ギャンブラーもとい、巷をにぎわした表記の事件。

一応の決着がついた模様です。

 

ハズレ馬券の購入費用は所得税法上の経費にあたるかどうかが争われた事件の裁判で、「ハズレ馬券は経費に当たる」とする一審・二審での判決が最高裁で確定する見通しとなりました。最高裁は二審での結論を見直す際に必要となる弁論を開かないことを決定しました。

 

 この事件は、大阪府の元会社員の男性が約5億7千万円を脱税したとして所得税法違反の罪に問われていたもの。
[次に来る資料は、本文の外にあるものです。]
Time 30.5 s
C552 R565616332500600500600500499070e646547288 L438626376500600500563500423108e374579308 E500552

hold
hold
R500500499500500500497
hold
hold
男性は、自作の競馬予想ソフトを利用して3年間で28億7千万円分の馬券を購入して30億1千万円の配当金を得ていましたが、申告をしていませんでした。

 

 大阪国税局は男性の脱税額を計算する際に、当たり馬券を購入した約1億3千万円のみを必要経費として控除し、ハズレ馬券購入費用は経費として認めませんでした。通常、馬券の払戻金による収入は、偶発的な収入として「一時所得」と見なされます。一時所得で必要経費として認められるのは「収入に直接要した金額」のみであり、収入に直接結び付いていないハズレ馬券の購入費用は経費にあたらないという判断です。

 

 裁判では、継続的、網羅的に購入された馬券購入による配当金収入が「一時収入」にあたるか「雑収入」にあたるかが争点となっていました。一審判決では、男性の場合は偶発性に左右される一般の馬券購入と異なり、ソフトを使用して継続的に馬券を購入することによって個別のレースの当たり外れの偶然性を抑えているとして、原告男性の収入は「娯楽ではなく資産運用の一種」と認め、営利を目的とした継続的行為から生じる雑所得だと判断しました。その上で男性への課税額を約5200万円に減額し、懲役2カ月、執行猶予2年の判決を言い渡していましたが、これが最高裁判決でも支持される見通し。男性は民事でも課税処分を取り消す行政訴訟を起こしていて、大阪地裁が「ハズレ馬券を経費に含める」とする判断を示しています。